Книга Микушевича — очевидная неудача, а вместе с тем очень примечательное сочинение. Во всяком случае, я не жалею, что одолела эти шестьсот без малого страниц, хотя оно было нелегко.
Автор — переводчик, поэт, философ, пробующий себя и в прозе, — шел в комнату, попал в другую. Он, думаю, хотел написать, вслед Томасу Манну, русского “Доктора Фаустуса”, но получилось ближе к романам Владимира Шарова, особенно к “Воскрешению Лазаря” (при том, что с романной композицией дела у Шарова обстоят куда благополучней, здесь же все рассыпается и не поддается простейшему запоминанию; а под конец вообще обращается в фарс, после “Москвы-2042” Войновича лишенный свежей находчивости). Несравненная эрудиция Микушевича позволила ему взгромоздить одно на другое и чашу св. Грааля, и Меровингов, и альбигойцев, и чернокнижников времен Ивана Грозного, и староверческие согласия, и весь серебряный век с дягилевскими сезонами и прочим, и эликсир бессмертия. Этот микст преизбыточен и хаотичен, а порой безвкусен.

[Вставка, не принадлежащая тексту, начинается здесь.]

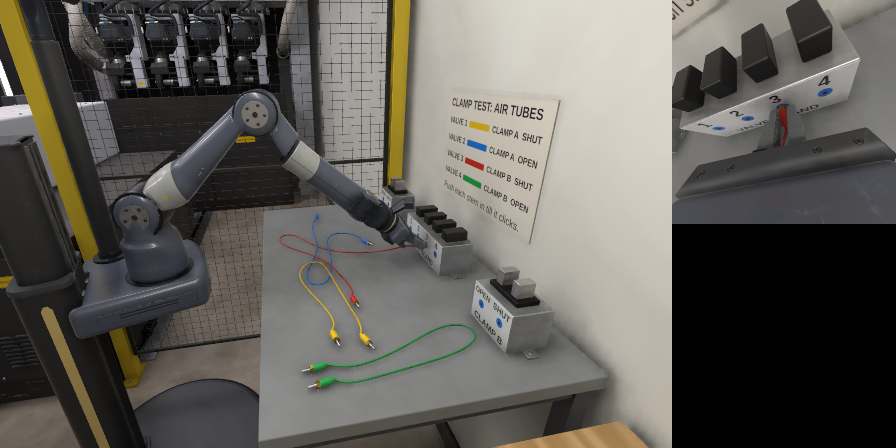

И все-таки… Все-таки Микушевич — не Шаров. Он остро чувствует филиацию идей, их жизнь в истории, их способность мутировать. Центральная фигура его “предания”, гениальный философ Платон Чудотворцев, слеплен из о. Павла Флоренского и Алексея Федоровича Лосева. Слеплен не биографически (здесь как раз, за исключением фактов репрессий и некоторых деталей, вроде присутствия в жизни Лосева фигуры М. В. Юдиной, все сплошь вымышлено), а, так сказать, идеологически.
В связи с темой “великого инквизитора” Сергей Бочаров в своей новой книге вспоминает о тюремной записке Флоренского в 1933 году, об этом, как он пишет, “тоталитарном тюремном проекте”. Во многом схожа была эволюция позднего Лосева (в обоих случаях — подневольная эволюция, но кто знает, в какой степени?). У этого прототипа Чудотворцева, как и у романного персонажа, она сопровождалась иронией, схожей с “древлеправославным юродством”, так что нельзя было разобрать, где апология, а где издевка.

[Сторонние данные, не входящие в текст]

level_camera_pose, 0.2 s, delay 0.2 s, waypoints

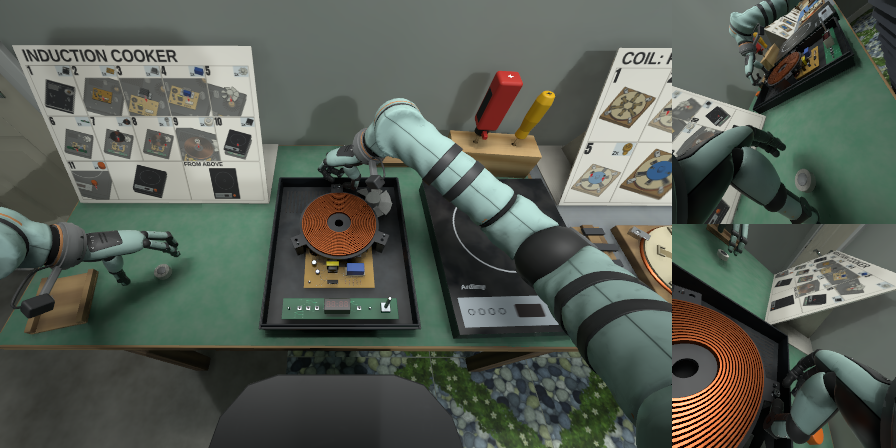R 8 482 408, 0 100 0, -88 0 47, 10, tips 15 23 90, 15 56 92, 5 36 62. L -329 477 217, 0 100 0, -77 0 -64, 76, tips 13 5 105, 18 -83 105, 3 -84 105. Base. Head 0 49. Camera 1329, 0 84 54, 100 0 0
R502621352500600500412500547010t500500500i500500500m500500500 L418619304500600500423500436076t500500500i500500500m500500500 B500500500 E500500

Воссозданный Микушевичем извод русского консерватизма нешуточен и жизнестоек, и когда автор, романически стилизуя, но и формулируя всерьез, кует цепь его основоположений, тогда действительно достигается эффект интеллектуальной прозы Томаса Манна. Скажем, вариации на тему “философии имени” или “пересказы” других сочинений Чудотворцева, вроде “Оправдания зла”, удачно созданы по тому же принципу, что и манновское интерпретирование не существующей в реальности музыки Адриана Леверкюна.
Идеи же — хорошо знакомы: от записки дипломата, деда повествователя, о гибельном для трех империй вхождении России в западно-капиталистическую Антанту, через тезис Чудотворцева о том, что “на Западе сформировалась философия права и секса, а на Руси философия свободы и любви (эроса)” и что в 1914 году “массы начали войну против народов”, к мифу о Сталине как анти-Ленине, как спасителе России от ленинского западнического интернационализма. Мелькают философемы “христианский оккультизм”, “народная монархия”, “софиократия”, модное нынче поветрие насчет цареубийства как искупительного жертвоприношения, тщательно разработанная автором легенда о святости Распутина, и все это образует единое смысловое поле, пере(вы)рождающееся на практике в “Православно-коммунистический Союз” (ПРАКС), который в финале тихой сапой устанавливает контроль над страной. Судя по всему, Микушевич видит в таком исходе не реализацию, а профанацию идей своего героя, и амбивалентность оценки сохраняется до конца, что, должно быть, соответствует двусмысленной исторической перспективе…
На последней странице значится: “Конец первой книги”. Роман все лежал на моем столе, а я простодушно ждала вторую. Но, случайно повстречав автора, услышала от него, что появление второй книги приурочено к моменту будущего “третьеримского” воскресения. Не дожидаясь этого события, то ли радостного, то ли ужасного, я решила откликнуться на то, что уже на кону.